Let the mappings $g \colon [0,T] \times \operatorname{Lip} \to \mathbb{R}^n$, $H \colon [0,T] \times \operatorname{Lip} \times \mathbb{R}^n \to \mathbb{R}$, and $\sigma \colon \operatorname{Lip} \to \mathbb{R}$ be given and satisfy the following assumptions (A): (i) $g$, $H$, and $\sigma$ are continuous; (ii) there exists $h_0 \in (0,h]$ such that for any $\mu > 0$ we can find $\lambda_g > 0$ for which
$$
\begin{equation*}
\|g(t_1, x_1(\cdot))-g(t_2, x_2(\cdot))\|\leqslant \lambda_g \bigl(|t_1-t_2|+\|x_1(\,\cdot\,\wedge (t_1-h_0))- x_2(\,\cdot\,\wedge (t_2-h_0))\|_\infty \bigr)
\end{equation*}
\notag
$$
for all $(t_1,x_1(\cdot)),(t_2,x_2(\cdot)) \in [0,T] \times X_\mu$; (iii) there exists $c_H > 0$ such that
$$
\begin{equation*}
|H(t,x(\cdot),s_1)-H(t,x(\cdot),s_2)|\leqslant c_H\bigl(1+\|x(\,\cdot\,\wedge t)\|_\infty\bigr)\|s_1-s_2\|
\end{equation*}
\notag
$$
for all $t \in [0,T]$, $x(\cdot) \in \operatorname{Lip}$, and $s_1,s_2 \in \mathbb{R}^n$; (iv) for any $\mu > 0$ there exists $\lambda_H > 0$ such that for all $t \in [0,T]$, $x_1(\cdot),x_2(\cdot) \in X_\mu$, and $s \in \mathbb{R}^n$,
$$
\begin{equation*}
|H(t,x_1(\cdot),s)-H(t,x_2(\cdot), s)|\leqslant \lambda_H (1+\|s\|)\|x_1(\,\cdot\,\wedge t)- x_2(\,\cdot\,\wedge t)\|_\infty.
\end{equation*}
\notag
$$
Here $a \wedge b=\min\{a,b\}$ and $X_\mu$ is the set of functions $x(\cdot) \in \operatorname{Lip}$ such that $\|x(\cdot)\|_\infty \leqslant \mu$ and $\|x(\tau_1)-x(\tau_2)\| \leqslant \mu|\tau_1-\tau_2|$ for all $\tau_1,\tau_2 \in [-h,T]$.

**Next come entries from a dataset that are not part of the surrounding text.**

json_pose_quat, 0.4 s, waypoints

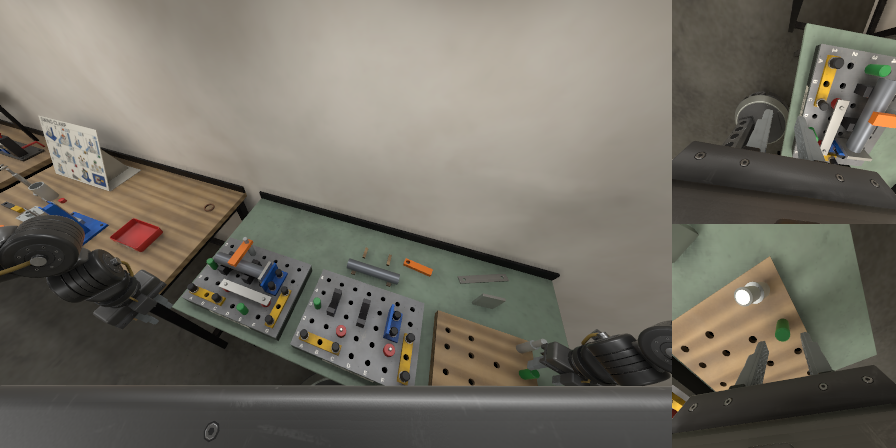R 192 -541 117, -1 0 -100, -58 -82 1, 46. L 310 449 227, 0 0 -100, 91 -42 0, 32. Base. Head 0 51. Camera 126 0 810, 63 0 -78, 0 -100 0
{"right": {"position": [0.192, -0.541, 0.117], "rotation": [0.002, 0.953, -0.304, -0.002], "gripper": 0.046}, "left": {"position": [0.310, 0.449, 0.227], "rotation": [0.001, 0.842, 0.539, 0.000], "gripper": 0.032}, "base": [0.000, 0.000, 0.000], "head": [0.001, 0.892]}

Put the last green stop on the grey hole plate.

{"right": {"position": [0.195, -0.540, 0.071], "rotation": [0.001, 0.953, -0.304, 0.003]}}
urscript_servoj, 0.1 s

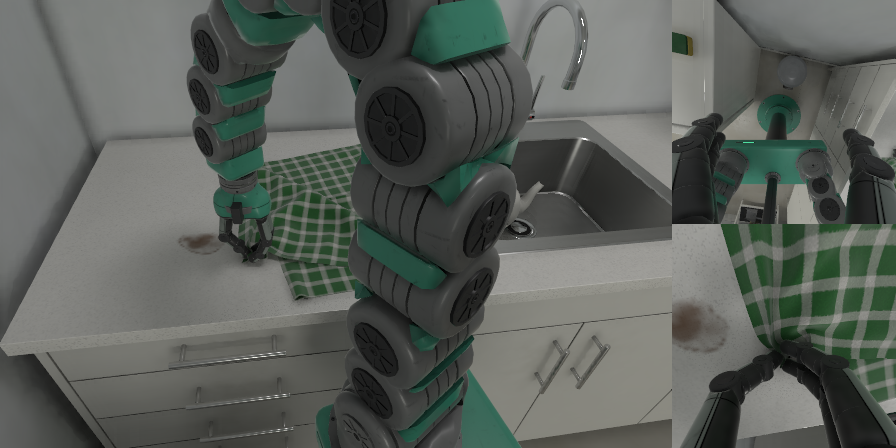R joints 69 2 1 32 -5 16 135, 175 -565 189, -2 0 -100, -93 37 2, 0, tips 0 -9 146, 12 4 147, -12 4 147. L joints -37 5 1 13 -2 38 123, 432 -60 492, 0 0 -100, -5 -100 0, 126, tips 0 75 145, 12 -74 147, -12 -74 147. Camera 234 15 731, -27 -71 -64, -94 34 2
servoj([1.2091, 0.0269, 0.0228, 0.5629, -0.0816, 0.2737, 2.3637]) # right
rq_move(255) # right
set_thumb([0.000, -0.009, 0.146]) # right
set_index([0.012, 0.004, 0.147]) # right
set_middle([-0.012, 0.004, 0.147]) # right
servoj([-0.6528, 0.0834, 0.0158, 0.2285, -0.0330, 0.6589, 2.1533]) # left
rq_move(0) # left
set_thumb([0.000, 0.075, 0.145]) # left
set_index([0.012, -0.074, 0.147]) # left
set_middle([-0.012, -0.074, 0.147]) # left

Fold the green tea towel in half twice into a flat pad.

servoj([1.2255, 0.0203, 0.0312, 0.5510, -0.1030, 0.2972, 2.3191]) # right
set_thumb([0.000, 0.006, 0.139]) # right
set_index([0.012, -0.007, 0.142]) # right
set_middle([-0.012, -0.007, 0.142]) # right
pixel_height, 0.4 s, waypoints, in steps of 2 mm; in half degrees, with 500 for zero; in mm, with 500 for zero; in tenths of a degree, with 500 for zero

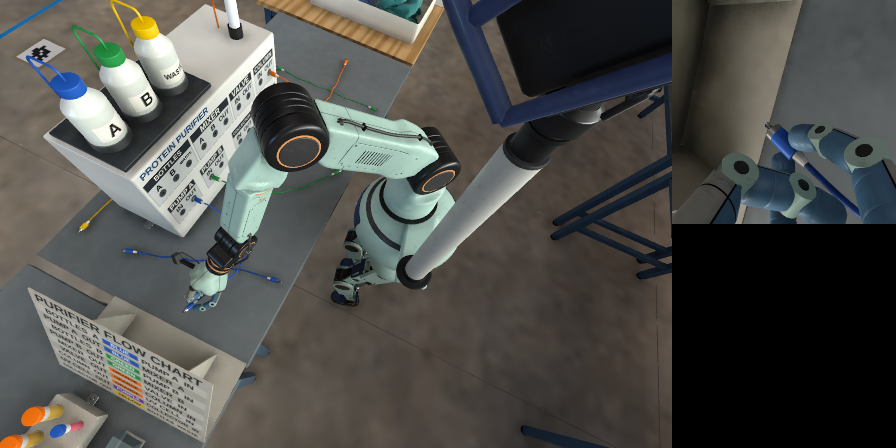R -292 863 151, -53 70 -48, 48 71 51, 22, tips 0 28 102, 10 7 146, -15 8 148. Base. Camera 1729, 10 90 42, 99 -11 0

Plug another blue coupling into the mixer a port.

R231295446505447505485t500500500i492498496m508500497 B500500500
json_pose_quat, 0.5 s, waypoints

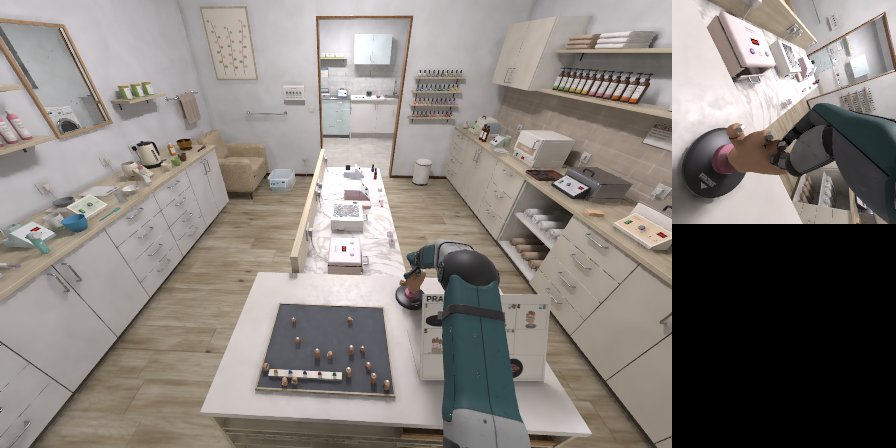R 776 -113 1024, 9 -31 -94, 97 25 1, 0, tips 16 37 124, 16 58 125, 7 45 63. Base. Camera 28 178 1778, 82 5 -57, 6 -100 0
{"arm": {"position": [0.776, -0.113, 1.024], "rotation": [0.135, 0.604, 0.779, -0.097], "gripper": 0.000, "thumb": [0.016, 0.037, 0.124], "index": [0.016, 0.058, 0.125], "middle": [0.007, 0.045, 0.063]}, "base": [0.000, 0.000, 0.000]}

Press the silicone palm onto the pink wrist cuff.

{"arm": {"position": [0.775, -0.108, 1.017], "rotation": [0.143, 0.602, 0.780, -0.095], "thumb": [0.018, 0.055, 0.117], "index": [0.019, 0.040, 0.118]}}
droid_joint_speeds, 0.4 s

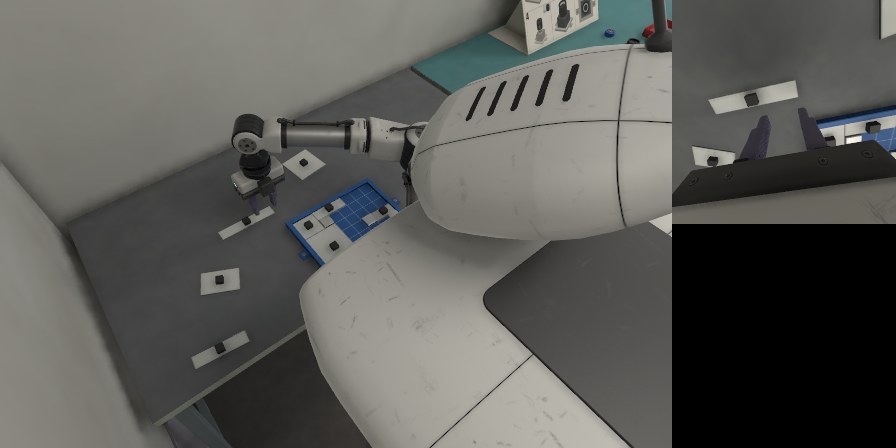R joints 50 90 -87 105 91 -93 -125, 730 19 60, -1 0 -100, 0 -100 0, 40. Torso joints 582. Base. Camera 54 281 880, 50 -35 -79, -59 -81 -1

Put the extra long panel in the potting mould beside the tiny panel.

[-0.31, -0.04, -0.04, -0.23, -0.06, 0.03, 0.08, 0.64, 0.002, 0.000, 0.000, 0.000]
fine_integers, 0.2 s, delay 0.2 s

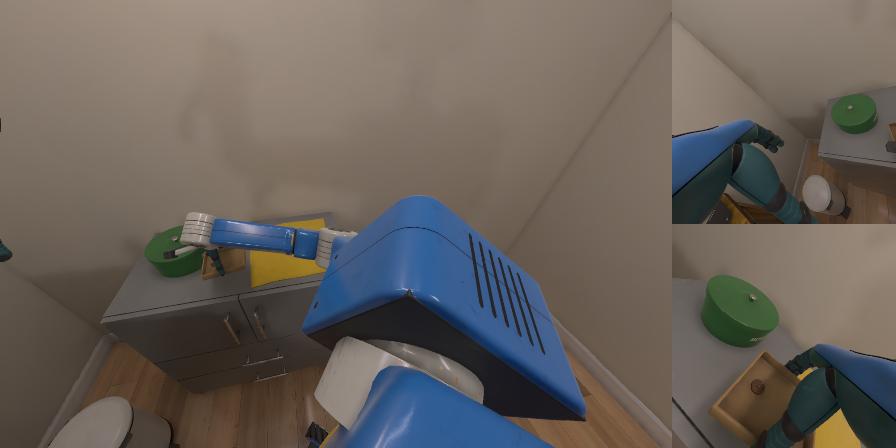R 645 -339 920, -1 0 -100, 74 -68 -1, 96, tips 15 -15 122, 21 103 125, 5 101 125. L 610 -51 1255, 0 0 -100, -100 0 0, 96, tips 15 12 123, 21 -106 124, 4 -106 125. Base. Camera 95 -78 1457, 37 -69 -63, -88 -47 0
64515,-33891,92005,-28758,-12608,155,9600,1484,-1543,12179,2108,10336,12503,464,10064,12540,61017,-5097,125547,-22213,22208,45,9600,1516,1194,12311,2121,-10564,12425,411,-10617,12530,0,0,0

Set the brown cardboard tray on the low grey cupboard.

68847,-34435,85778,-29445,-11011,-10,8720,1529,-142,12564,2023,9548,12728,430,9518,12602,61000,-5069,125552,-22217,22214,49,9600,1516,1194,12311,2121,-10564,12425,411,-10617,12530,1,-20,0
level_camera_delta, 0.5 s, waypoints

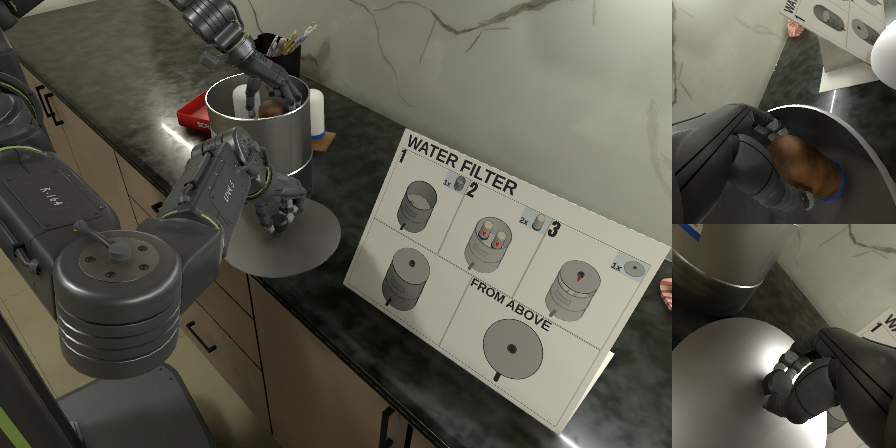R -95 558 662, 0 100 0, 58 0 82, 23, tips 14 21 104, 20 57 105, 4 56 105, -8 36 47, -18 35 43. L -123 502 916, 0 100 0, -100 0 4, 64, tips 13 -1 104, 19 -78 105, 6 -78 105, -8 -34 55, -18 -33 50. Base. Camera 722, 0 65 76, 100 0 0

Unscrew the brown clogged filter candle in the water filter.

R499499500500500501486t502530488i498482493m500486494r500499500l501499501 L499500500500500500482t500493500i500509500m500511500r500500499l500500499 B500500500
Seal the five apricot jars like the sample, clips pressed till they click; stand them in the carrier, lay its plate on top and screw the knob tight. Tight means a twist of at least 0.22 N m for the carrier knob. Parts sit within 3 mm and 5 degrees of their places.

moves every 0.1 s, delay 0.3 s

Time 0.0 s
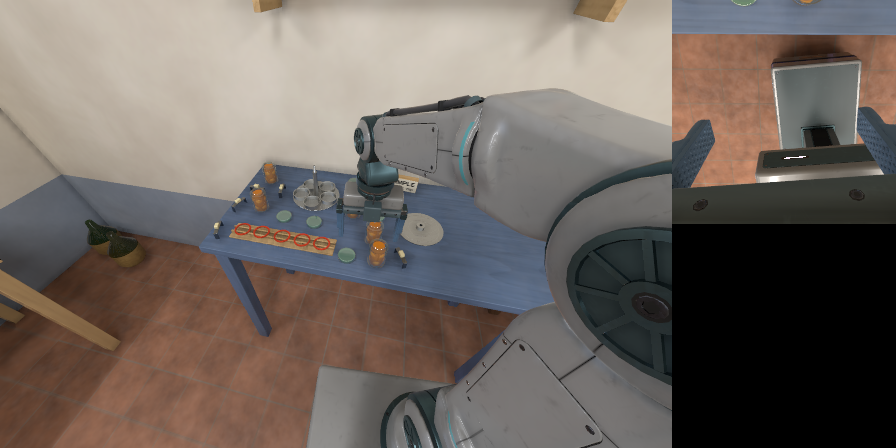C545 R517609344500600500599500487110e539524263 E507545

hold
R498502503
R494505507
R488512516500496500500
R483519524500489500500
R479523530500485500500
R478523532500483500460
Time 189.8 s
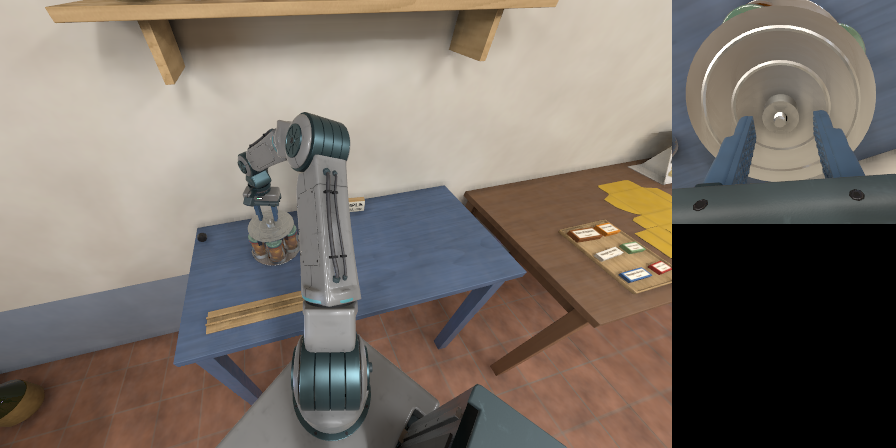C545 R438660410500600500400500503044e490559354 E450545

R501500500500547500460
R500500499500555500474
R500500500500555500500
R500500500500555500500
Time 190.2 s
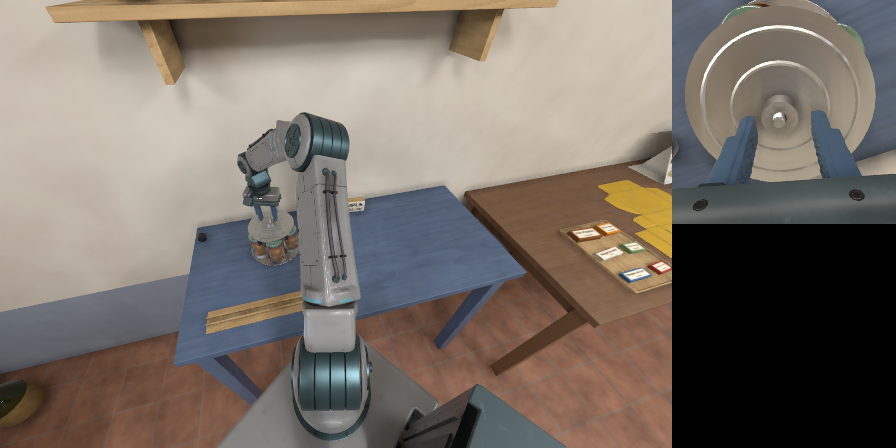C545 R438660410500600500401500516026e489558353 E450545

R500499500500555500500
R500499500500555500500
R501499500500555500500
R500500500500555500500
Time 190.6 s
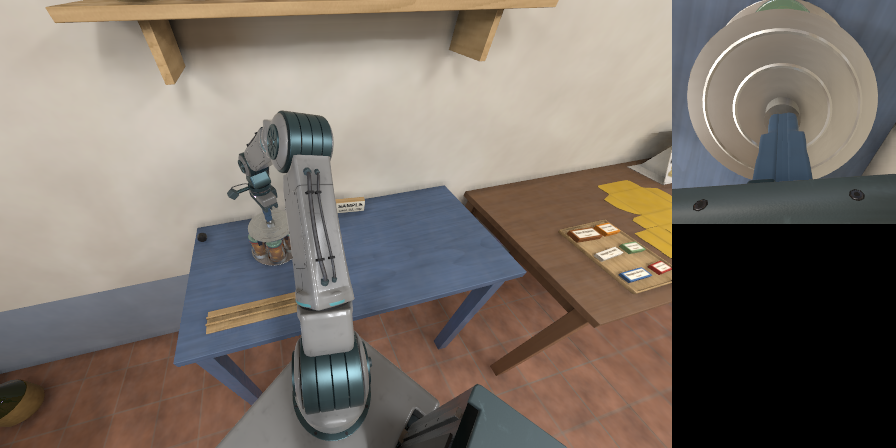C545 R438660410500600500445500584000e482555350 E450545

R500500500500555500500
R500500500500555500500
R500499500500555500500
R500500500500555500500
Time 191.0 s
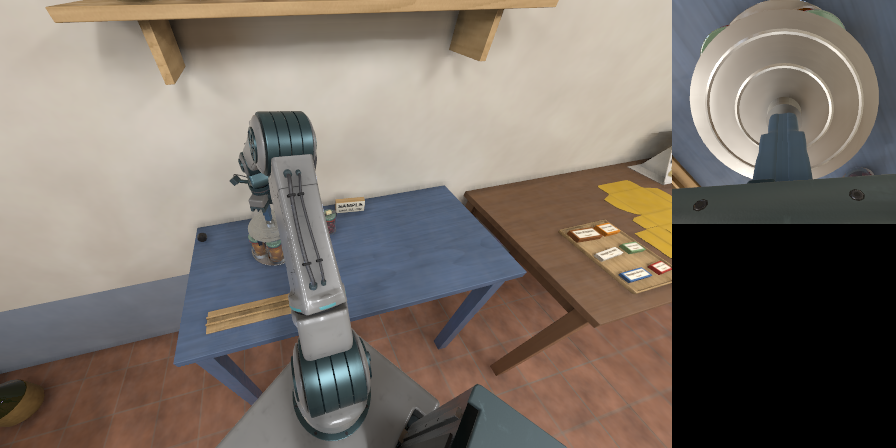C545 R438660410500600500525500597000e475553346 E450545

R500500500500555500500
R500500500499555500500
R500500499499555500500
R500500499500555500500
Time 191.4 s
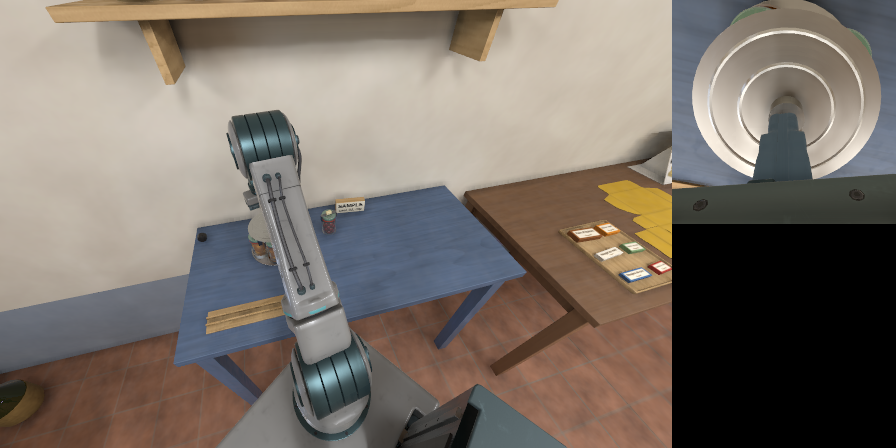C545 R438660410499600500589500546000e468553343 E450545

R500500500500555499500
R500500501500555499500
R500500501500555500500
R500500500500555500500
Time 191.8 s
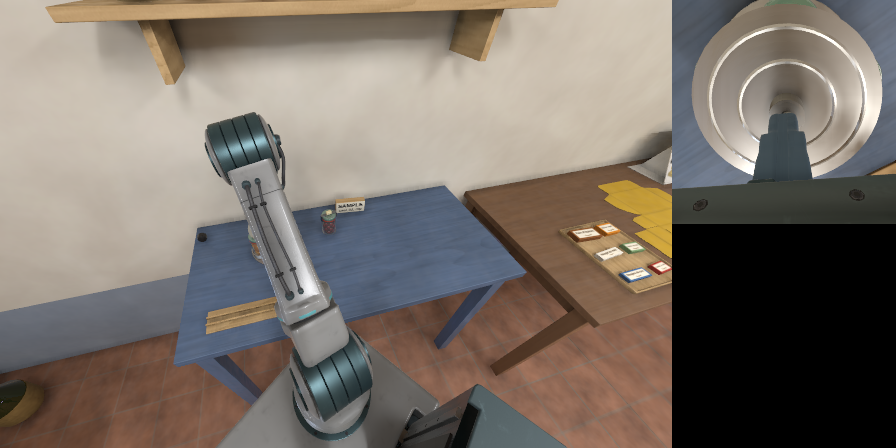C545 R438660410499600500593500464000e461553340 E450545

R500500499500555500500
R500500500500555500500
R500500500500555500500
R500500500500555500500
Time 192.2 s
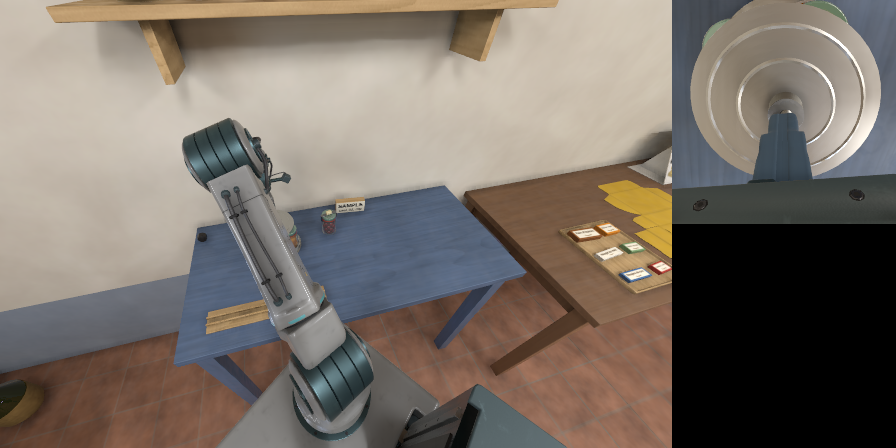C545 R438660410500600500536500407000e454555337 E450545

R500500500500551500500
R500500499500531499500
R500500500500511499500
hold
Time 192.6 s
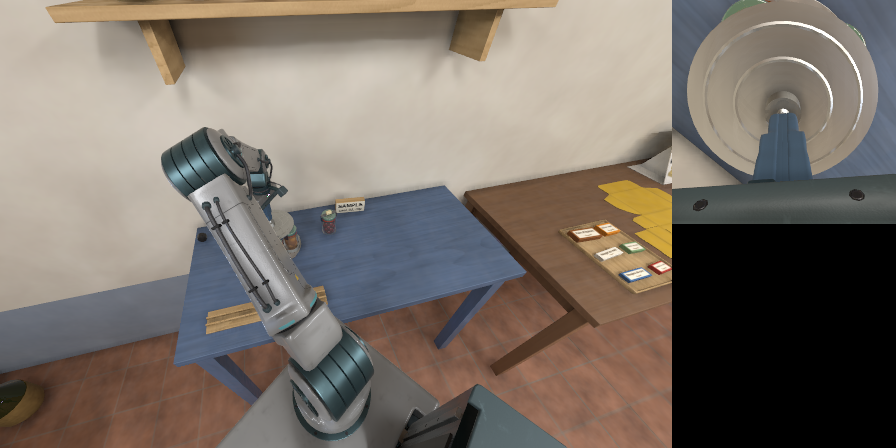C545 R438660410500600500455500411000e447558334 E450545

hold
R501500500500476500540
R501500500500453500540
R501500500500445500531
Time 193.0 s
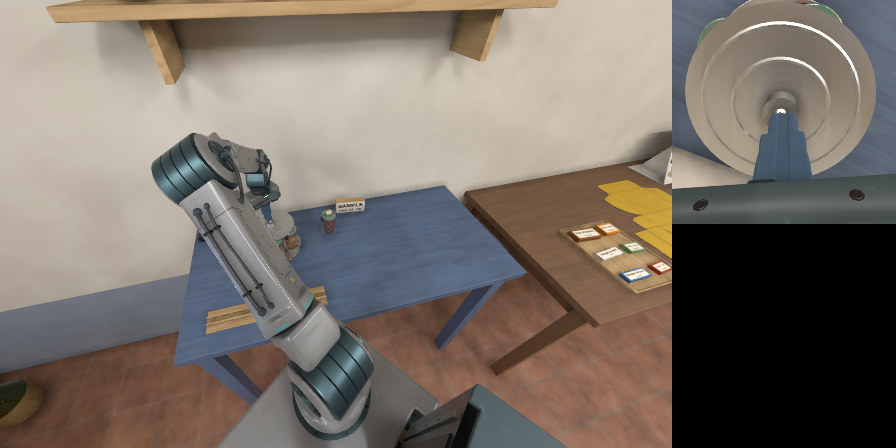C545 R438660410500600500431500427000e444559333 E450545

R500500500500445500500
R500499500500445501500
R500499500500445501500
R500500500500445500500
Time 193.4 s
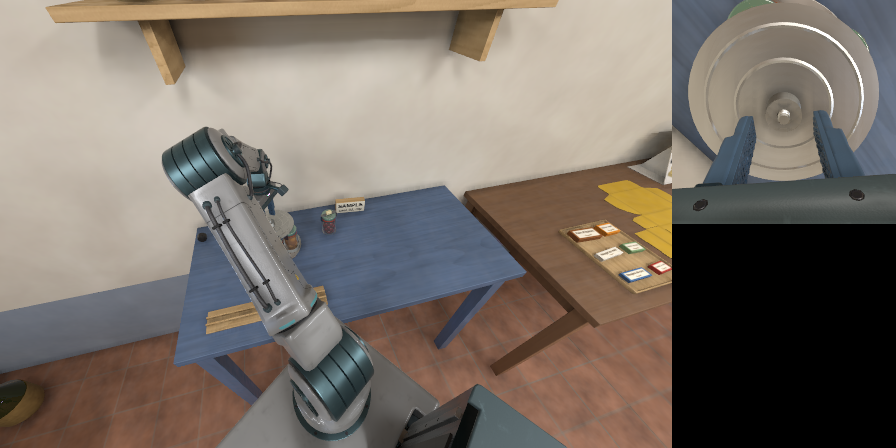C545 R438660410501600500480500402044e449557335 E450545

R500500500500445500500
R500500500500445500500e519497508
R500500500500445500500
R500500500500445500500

Consider the Cauchy problem (CP) for the path-dependent Hamilton–Jacobi equation
$$
\begin{equation*}
\partial_t \varphi(t,x(\cdot))+ \langle \partial_t g(t,x(\cdot)),\nabla \varphi(t,x(\cdot)) \rangle+ H \bigl(t,x(\cdot),\nabla \varphi(t,x(\cdot)) \bigr)=0,\quad (t,x(\cdot)) \in X_\ast,
\end{equation*}
\notag
$$
under the right-end boundary condition $\varphi(T,x(\cdot))=\sigma(x(\cdot))$, $x(\cdot) \in \operatorname{Lip}$. Here the non-anticipative functional $\varphi \colon [0,T] \times \operatorname{Lip} \to \mathbb{R}$ is to be found, $X_\ast$ denotes the set of points $(t,x(\cdot)) \in [0,T) \times \operatorname{Lip}$ at which all the coordinates $g_i \colon [0,T] \times \operatorname{Lip} \to \mathbb{R}$, $i = {1,\dots,n}$, of the mapping $g=(g_1,\dots,g_n)$ are $ci$-differentiable, $\partial_t g(t,x(\cdot))=(\partial_t g_1 (t,x(\cdot)),\dots,\partial_t g_n(t,x(\cdot)))$; $\langle\,\cdot\,{,}\,\cdot\,\rangle$ is the inner product in $\mathbb{R}^n$.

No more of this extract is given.